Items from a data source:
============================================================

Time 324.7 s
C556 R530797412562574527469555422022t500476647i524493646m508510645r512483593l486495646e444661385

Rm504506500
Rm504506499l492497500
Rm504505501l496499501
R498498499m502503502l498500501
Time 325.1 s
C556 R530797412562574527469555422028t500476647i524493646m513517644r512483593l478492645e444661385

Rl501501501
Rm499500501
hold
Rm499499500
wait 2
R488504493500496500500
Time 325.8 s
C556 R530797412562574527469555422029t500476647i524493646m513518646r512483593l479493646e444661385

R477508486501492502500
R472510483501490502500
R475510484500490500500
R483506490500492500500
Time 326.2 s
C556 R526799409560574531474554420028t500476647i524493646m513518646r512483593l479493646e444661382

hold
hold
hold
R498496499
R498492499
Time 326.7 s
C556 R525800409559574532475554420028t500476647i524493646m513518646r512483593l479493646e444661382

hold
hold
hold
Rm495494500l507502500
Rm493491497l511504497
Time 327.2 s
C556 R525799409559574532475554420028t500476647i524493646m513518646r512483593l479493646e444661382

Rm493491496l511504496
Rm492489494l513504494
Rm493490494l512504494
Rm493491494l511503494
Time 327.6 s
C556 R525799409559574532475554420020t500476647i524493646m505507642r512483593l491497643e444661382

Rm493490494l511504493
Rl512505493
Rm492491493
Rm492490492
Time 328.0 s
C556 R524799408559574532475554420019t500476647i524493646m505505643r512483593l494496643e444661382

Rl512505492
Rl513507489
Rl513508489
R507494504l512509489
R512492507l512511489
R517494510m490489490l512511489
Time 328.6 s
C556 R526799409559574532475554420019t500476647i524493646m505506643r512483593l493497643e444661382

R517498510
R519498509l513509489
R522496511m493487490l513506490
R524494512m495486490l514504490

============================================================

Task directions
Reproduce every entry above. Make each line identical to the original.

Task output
Time 324.7 s
C556 R530797412562574527469555422022t500476647i524493646m508510645r512483593l486495646e444661385

Rm504506500
Rm504506499l492497500
Rm504505501l496499501
R498498499m502503502l498500501
Time 325.1 s
C556 R530797412562574527469555422028t500476647i524493646m513517644r512483593l478492645e444661385

Rl501501501
Rm499500501
hold
Rm499499500
wait 2
R488504493500496500500
Time 325.8 s
C556 R530797412562574527469555422029t500476647i524493646m513518646r512483593l479493646e444661385

R477508486501492502500
R472510483501490502500
R475510484500490500500
R483506490500492500500
Time 326.2 s
C556 R526799409560574531474554420028t500476647i524493646m513518646r512483593l479493646e444661382

hold
hold
hold
R498496499
R498492499
Time 326.7 s
C556 R525800409559574532475554420028t500476647i524493646m513518646r512483593l479493646e444661382

hold
hold
hold
Rm495494500l507502500
Rm493491497l511504497
Time 327.2 s
C556 R525799409559574532475554420028t500476647i524493646m513518646r512483593l479493646e444661382

Rm493491496l511504496
Rm492489494l513504494
Rm493490494l512504494
Rm493491494l511503494
Time 327.6 s
C556 R525799409559574532475554420020t500476647i524493646m505507642r512483593l491497643e444661382

Rm493490494l511504493
Rl512505493
Rm492491493
Rm492490492
Time 328.0 s
C556 R524799408559574532475554420019t500476647i524493646m505505643r512483593l494496643e444661382

Rl512505492
Rl513507489
Rl513508489
R507494504l512509489
R512492507l512511489
R517494510m490489490l512511489
Time 328.6 s
C556 R526799409559574532475554420019t500476647i524493646m505506643r512483593l493497643e444661382

R517498510
R519498509l513509489
R522496511m493487490l513506490
R524494512m495486490l514504490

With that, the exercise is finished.